Most Relevant Scienfic Contributions
General Relativity
I started my research activity in 1995 working on General Relativity. I have studied the dynamics of gravitating spinless particles, in (2+1) dimensions, within the framework of the 't Hooft's presentation of the three-dimensional space-time. The causal structure of the space-time, that is the universe, seen by a set of spinless gravitating particles, is obtained by describing the time-evolution of such system in terms of a two-dimensional space-like surface. The set of these Cauchy surfaces, which are parametrised by time, foliate the space-time. Within the 't Hooft's solution each surface, at fixed time, is taken to be piecewise flat and the corresponding tessellation is constructed by means of polygons. The presence of a point-like mass is pointed out by a conical singularity. Each polygon's edges moves at constant speed but when one of the lengths of the polygon's edges vanishes or when one of the corners hits an edge, one has a transition in which the structure of the tessellation of the spatial surface undergoes a local change. These changes are embodied in the 't Hooft's formalism. By using the 't Hooft representation, in paper 1., it has been described the decays of gravitating particles, and it has been derived the associated kinematic relations by discussing the effect of gravity on the structure of the energy-momentum conservation law. Moreover, it has been shown that the time-evolution of the momenta of a set of spinless particles, can be described in terms of a generalized space-time kinematics, based on a representation of the braid group.

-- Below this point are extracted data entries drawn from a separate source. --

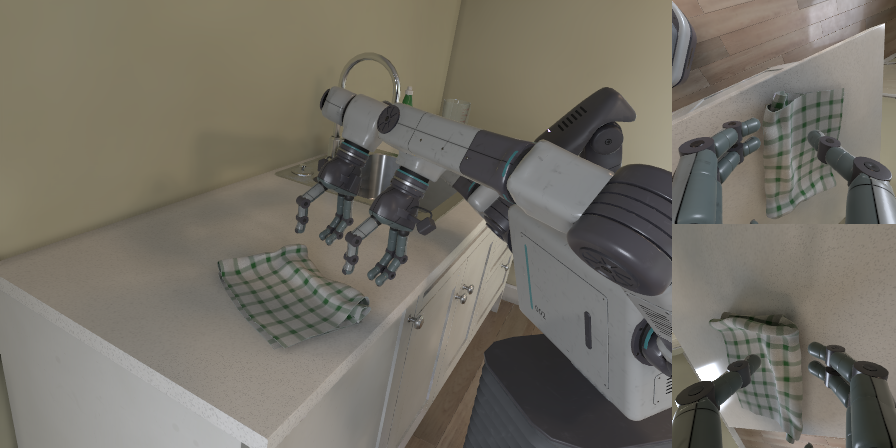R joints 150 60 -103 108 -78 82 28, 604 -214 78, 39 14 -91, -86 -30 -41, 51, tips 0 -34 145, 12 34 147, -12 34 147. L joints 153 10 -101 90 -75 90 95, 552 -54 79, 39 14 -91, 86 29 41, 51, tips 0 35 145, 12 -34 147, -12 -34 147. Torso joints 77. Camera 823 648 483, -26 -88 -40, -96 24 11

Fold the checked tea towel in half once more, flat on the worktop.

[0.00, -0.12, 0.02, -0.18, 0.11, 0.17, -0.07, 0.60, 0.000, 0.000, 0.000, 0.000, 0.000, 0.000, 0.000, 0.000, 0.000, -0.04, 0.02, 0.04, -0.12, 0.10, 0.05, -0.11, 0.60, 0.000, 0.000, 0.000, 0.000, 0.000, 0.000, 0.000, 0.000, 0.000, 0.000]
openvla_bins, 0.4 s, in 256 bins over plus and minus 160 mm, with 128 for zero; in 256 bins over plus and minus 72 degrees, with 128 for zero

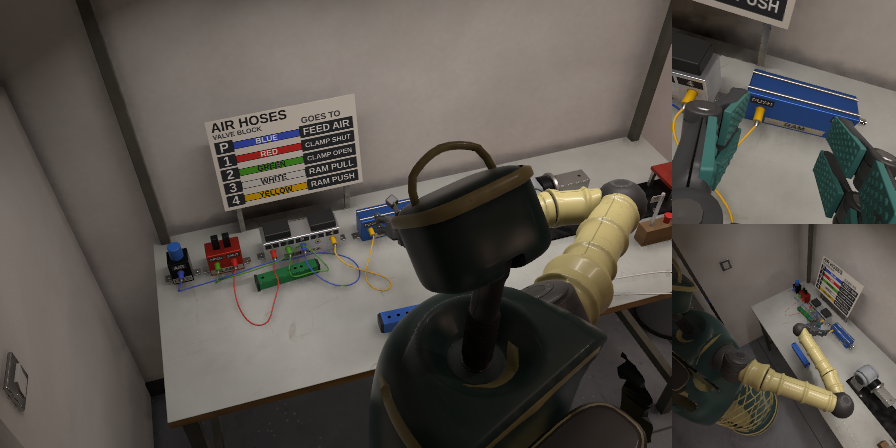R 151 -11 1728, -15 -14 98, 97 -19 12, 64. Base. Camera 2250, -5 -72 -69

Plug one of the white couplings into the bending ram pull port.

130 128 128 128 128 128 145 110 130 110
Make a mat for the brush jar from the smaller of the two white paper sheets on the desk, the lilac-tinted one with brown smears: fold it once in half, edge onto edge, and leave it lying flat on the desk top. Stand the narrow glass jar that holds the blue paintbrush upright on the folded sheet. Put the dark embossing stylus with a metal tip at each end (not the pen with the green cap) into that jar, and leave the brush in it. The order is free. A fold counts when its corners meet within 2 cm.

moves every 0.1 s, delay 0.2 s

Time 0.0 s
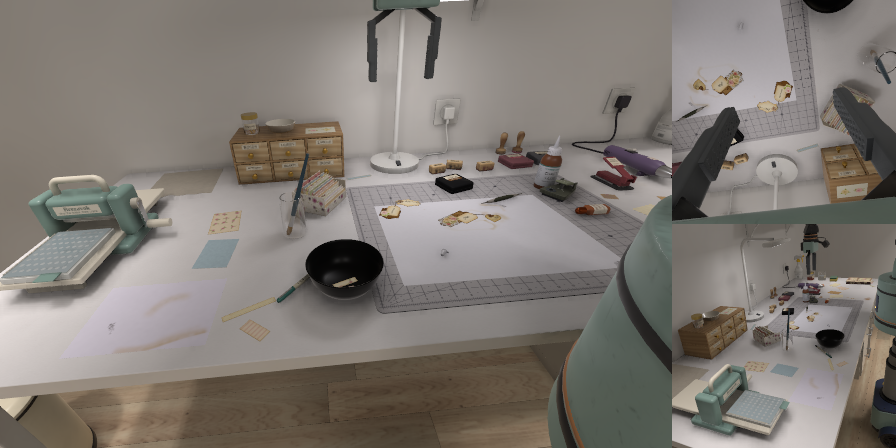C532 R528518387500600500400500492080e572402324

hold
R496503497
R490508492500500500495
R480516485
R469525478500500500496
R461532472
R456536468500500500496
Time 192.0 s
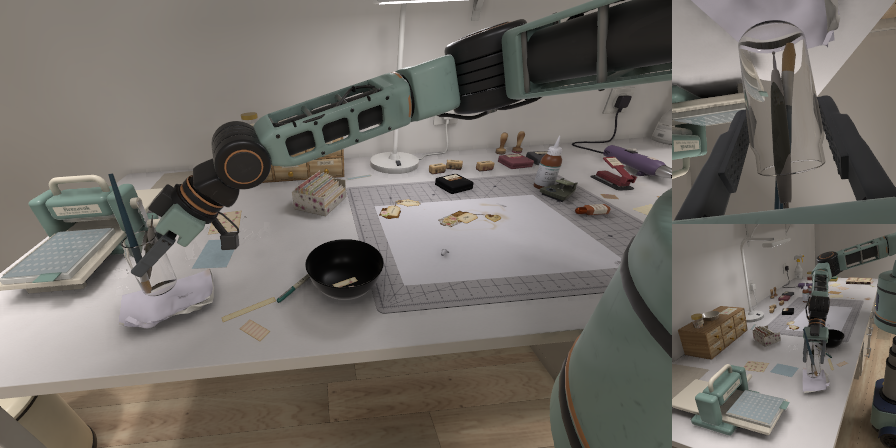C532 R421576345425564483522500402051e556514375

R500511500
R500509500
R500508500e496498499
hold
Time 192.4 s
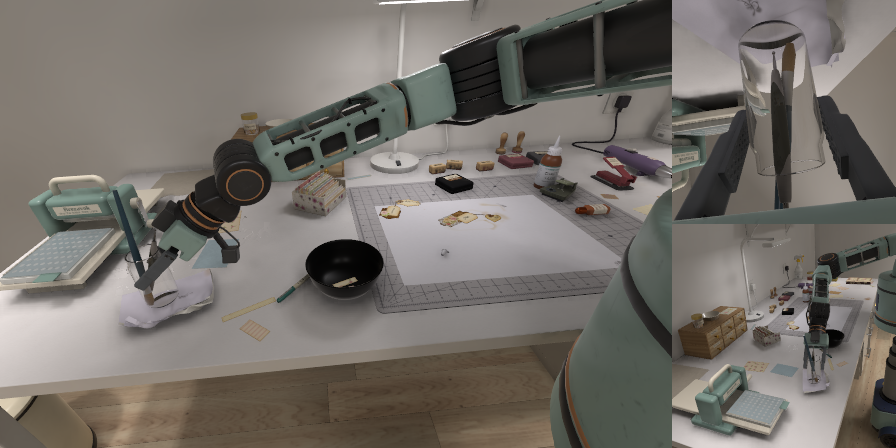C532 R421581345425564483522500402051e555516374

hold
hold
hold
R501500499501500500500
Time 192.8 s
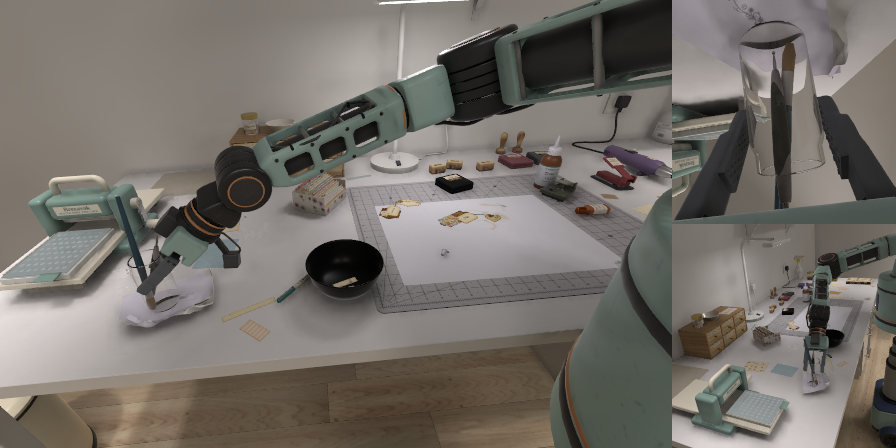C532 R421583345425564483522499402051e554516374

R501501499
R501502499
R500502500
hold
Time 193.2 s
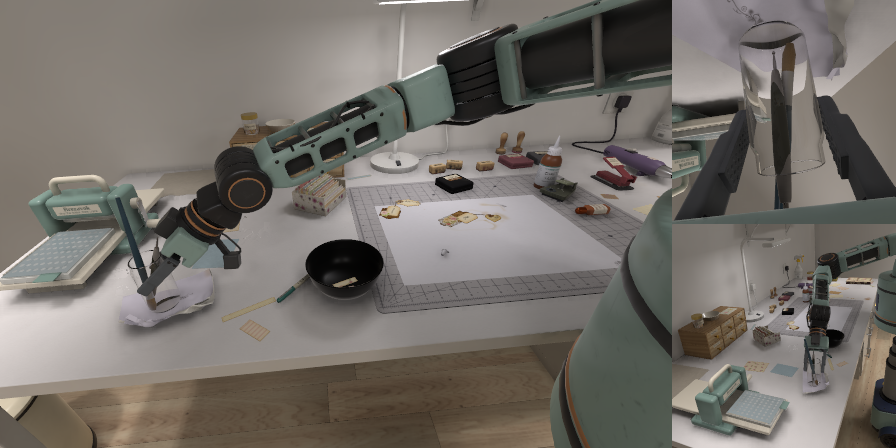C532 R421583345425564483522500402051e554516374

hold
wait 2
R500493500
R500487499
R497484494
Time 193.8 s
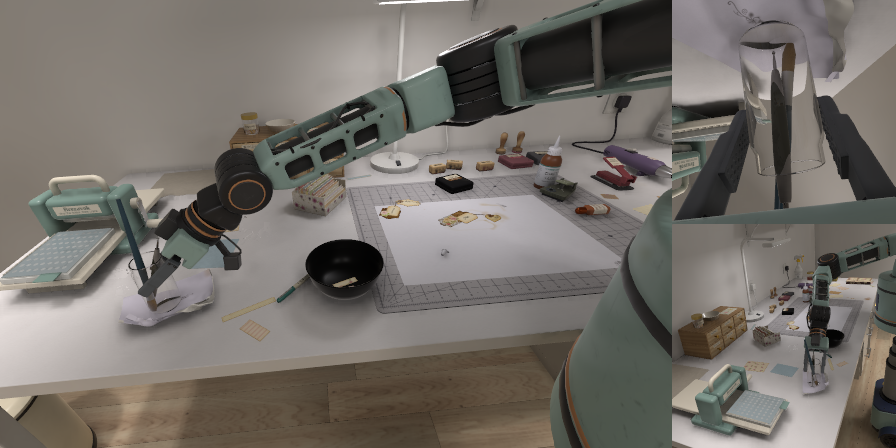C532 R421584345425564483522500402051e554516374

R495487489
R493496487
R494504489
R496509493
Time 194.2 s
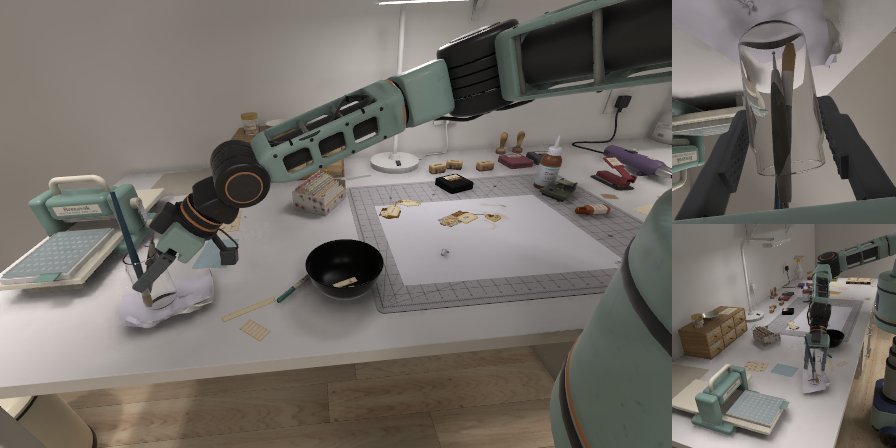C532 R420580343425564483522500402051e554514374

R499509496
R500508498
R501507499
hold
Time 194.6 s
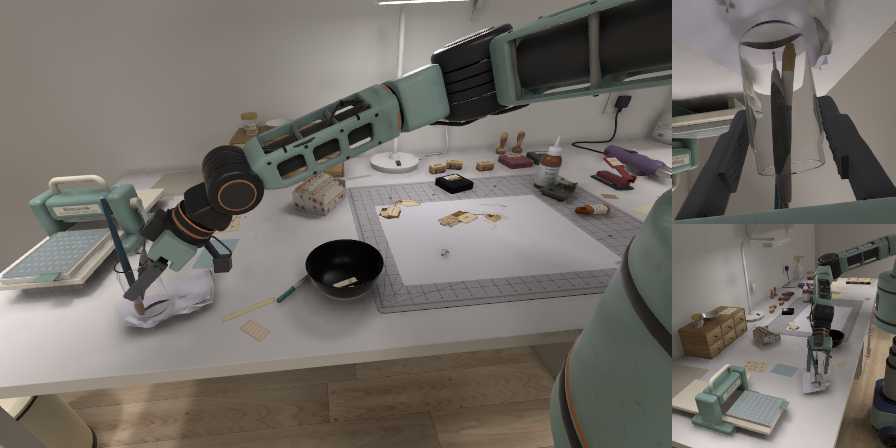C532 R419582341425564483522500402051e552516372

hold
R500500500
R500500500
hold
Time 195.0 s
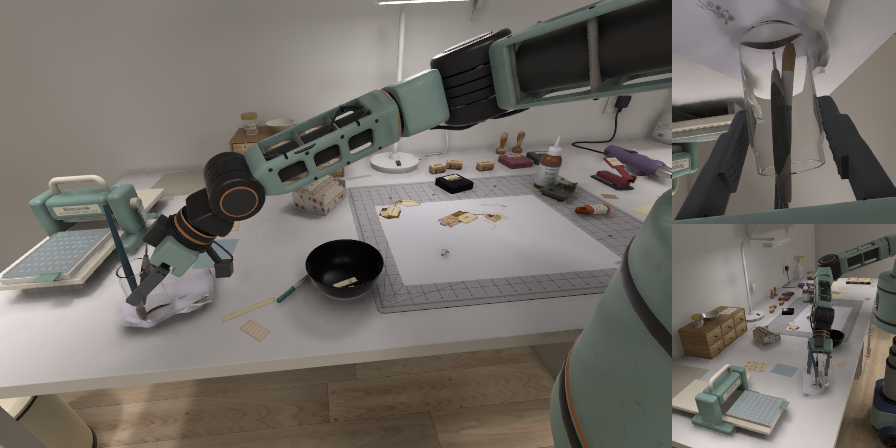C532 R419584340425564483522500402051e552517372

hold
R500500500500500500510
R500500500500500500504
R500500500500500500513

In paper 2. it has been illustrated how the non-trivial topology of universe can be described within the 't Hooft's formalism. In the case of a universe with spatial topology of torus it has been discussed the relation between 't Hooft's transitions and modular transformations. Moreover, it has been constructed the universal covering of space-time and it has been computed the Hubble's constant for an expanding universe.
In paper 4. it has been studied the time evolution of a universe with the spatial topology a torus by means of a one-polygon tessellation with three-legs vertices. It has been considered the action of modular transformations on this solution, and it has been shown that the corresponding orbit is densely distributed inside the entire phase-space of the model.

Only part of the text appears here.